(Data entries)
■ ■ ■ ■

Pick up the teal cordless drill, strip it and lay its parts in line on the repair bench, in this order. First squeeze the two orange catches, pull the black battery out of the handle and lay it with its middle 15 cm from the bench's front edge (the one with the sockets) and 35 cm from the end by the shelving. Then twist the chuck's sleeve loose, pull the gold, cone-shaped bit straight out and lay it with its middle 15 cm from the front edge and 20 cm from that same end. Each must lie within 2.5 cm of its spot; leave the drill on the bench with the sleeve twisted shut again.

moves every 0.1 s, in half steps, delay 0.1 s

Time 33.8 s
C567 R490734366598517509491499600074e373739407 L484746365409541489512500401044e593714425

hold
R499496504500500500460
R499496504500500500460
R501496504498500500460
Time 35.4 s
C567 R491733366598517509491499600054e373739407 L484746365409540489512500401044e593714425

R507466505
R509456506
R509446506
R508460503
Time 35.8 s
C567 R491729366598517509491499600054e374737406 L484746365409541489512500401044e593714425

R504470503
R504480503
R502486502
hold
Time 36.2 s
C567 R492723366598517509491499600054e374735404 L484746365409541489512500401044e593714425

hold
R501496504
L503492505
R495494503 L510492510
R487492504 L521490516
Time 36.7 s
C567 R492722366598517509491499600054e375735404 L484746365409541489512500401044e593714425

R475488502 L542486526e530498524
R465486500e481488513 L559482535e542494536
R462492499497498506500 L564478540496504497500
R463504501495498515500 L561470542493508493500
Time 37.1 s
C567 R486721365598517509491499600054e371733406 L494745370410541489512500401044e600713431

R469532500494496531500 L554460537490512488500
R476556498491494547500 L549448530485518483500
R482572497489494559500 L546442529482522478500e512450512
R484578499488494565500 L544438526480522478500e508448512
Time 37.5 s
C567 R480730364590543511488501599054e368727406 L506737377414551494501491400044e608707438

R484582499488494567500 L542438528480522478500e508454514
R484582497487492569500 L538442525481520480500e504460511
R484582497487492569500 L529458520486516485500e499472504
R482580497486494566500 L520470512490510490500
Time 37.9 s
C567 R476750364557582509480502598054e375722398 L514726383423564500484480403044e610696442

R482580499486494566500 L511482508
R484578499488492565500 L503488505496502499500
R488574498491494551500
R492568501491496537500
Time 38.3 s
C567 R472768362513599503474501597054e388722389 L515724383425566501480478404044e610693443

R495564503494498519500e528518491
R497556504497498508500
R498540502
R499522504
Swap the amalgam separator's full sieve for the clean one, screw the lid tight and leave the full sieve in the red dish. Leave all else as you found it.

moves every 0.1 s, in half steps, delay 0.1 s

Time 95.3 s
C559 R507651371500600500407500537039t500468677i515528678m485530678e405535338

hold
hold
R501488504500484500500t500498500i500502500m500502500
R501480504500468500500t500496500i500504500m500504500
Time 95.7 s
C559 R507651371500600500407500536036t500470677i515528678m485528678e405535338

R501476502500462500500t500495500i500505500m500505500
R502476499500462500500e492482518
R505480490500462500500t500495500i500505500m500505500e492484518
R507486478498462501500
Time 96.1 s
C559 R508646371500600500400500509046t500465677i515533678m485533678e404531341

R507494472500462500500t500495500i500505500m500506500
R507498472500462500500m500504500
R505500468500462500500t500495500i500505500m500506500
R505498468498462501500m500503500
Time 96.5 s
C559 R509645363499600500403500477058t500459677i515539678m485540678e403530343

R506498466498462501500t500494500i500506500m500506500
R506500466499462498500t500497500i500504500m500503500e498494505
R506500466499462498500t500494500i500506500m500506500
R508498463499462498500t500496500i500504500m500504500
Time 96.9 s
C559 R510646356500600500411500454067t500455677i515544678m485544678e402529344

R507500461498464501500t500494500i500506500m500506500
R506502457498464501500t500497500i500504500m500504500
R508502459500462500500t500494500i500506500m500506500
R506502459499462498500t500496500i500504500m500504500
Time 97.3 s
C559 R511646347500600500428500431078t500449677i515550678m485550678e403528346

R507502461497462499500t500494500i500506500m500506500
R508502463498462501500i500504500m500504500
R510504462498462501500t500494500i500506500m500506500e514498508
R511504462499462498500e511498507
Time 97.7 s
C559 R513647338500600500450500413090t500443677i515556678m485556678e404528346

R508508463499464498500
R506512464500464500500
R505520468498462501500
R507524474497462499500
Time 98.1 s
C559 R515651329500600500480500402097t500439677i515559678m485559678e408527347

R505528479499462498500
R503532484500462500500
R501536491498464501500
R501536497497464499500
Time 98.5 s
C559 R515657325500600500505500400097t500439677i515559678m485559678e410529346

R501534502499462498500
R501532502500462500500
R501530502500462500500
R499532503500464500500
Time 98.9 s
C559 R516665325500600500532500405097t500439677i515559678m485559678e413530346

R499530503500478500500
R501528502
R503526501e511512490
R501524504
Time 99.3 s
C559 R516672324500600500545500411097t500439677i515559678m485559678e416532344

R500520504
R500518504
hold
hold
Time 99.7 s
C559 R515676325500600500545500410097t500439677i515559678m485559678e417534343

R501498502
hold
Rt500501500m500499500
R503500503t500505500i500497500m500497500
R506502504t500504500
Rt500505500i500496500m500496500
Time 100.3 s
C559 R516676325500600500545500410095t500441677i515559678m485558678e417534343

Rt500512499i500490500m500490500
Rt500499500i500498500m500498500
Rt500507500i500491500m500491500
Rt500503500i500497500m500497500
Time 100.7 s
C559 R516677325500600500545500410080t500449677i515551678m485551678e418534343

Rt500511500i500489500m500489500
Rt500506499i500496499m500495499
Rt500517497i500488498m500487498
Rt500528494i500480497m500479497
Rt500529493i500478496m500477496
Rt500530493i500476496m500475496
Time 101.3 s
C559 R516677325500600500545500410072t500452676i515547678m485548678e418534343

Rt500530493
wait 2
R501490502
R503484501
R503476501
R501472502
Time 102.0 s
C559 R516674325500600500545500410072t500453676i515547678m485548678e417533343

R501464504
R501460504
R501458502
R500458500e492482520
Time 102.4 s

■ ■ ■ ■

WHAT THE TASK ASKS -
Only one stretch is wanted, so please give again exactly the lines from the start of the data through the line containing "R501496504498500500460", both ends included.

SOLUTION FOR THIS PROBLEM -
Pick up the teal cordless drill, strip it and lay its parts in line on the repair bench, in this order. First squeeze the two orange catches, pull the black battery out of the handle and lay it with its middle 15 cm from the bench's front edge (the one with the sockets) and 35 cm from the end by the shelving. Then twist the chuck's sleeve loose, pull the gold, cone-shaped bit straight out and lay it with its middle 15 cm from the front edge and 20 cm from that same end. Each must lie within 2.5 cm of its spot; leave the drill on the bench with the sleeve twisted shut again.

moves every 0.1 s, in half steps, delay 0.1 s

Time 33.8 s
C567 R490734366598517509491499600074e373739407 L484746365409541489512500401044e593714425

hold
R499496504500500500460
R499496504500500500460
R501496504498500500460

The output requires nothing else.